The video editing phase
of analysis is performed after all camera views have been captured to the
computer but prior to being digitized. The
purpose of this phase is to clip the stored AVI file from each camera view based
on the synchronizing event. Trimming
is the process of ï¿½cutting-outï¿½
a series of images in the captured video file into a more manageable segment that
can be used for analysis.
One of the most common forces acting on the body is the ground reaction force, which acts on the foot during standing, walking or running. This force vector is three dimensional, consisting of two shear components (X and Y) acting parallel to the ground plus a vertical supporting force (Z). These forces can be measured using a multi-component force transducer. This transducer is commonly know as a force platform. The force platform also provides the location of the center of pressure of this ground reaction vector using the relative vertical forces seen at each of the transducers.
It is often valuable to combine the ground reaction force with the video data. The Vectors module is a Windows based program for superimposing the 3-dimensional ground reaction force vector onto an AVI video image using the Ariel Performance Analysis System (APAS). Specialized laboratories study these vectors with the goal of improving sports performance, evaluating injuries or the effects of disease. The Vectors module provides the clinician with the tool to observe any deviations between normal leg and foot alignments with the resultant force vector.

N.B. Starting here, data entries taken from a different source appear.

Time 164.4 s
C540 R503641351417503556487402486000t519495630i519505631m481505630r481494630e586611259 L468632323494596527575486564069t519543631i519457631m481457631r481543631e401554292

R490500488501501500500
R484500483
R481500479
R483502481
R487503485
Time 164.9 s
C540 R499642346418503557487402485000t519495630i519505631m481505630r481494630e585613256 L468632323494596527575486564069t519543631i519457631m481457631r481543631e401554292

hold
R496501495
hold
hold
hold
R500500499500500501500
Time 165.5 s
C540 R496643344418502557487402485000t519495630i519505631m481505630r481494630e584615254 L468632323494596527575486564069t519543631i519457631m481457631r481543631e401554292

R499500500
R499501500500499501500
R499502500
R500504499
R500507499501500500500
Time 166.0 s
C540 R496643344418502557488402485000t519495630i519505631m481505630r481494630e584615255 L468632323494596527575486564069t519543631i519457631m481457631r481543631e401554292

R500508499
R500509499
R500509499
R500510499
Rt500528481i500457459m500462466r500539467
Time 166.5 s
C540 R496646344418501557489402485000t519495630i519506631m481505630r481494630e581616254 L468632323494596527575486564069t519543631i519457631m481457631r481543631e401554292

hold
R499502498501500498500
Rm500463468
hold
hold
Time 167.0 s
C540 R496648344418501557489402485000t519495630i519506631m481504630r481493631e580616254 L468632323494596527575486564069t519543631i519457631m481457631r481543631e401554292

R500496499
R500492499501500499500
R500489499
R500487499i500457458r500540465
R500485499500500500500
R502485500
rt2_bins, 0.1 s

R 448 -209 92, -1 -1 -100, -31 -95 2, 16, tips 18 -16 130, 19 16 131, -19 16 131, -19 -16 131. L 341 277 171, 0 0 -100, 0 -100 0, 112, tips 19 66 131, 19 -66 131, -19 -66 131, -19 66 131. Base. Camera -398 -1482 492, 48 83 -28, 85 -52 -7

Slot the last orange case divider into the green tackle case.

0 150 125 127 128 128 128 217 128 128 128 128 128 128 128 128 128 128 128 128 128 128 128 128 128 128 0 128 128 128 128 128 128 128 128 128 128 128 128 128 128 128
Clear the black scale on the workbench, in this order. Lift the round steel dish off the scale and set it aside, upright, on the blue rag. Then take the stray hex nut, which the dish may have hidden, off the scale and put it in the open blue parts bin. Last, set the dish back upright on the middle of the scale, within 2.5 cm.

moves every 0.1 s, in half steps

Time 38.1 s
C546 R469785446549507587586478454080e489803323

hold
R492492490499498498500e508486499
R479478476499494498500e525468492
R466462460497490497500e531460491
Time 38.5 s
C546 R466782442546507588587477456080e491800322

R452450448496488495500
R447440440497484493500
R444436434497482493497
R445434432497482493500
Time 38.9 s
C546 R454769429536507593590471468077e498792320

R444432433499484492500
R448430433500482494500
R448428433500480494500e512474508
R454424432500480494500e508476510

APAS/View is developed for dynamically viewing stick figures, numerical data, force plate vectors and AVI videos. With APAS/View it is possible to load all data into the computer and display and evaluate multiple data sets in multiple windows.
With the Data Window you can display almost any kind of numerical data collected over time. For example velocity, acceleration, height of center of gravity, joint moments, EMG, and so forth.
The AVI Window features the display of video (AVI files) together with force plate vectors and stick figures.
The Stick Window is designed for displaying force plate vectors and marker trajectories as stick figures using APAS .3D files as data source. The two types of data can be displayed together or separate.